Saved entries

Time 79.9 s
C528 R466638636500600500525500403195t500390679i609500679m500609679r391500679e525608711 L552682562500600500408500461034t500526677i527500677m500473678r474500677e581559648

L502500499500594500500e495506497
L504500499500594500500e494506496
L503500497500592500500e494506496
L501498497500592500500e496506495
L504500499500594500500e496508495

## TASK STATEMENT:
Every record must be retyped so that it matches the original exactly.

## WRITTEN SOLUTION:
Time 79.9 s
C528 R466638636500600500525500403195t500390679i609500679m500609679r391500679e525608711 L552682562500600500408500461034t500526677i527500677m500473678r474500677e581559648

L502500499500594500500e495506497
L504500499500594500500e494506496
L503500497500592500500e494506496
L501498497500592500500e496506495
L504500499500594500500e496508495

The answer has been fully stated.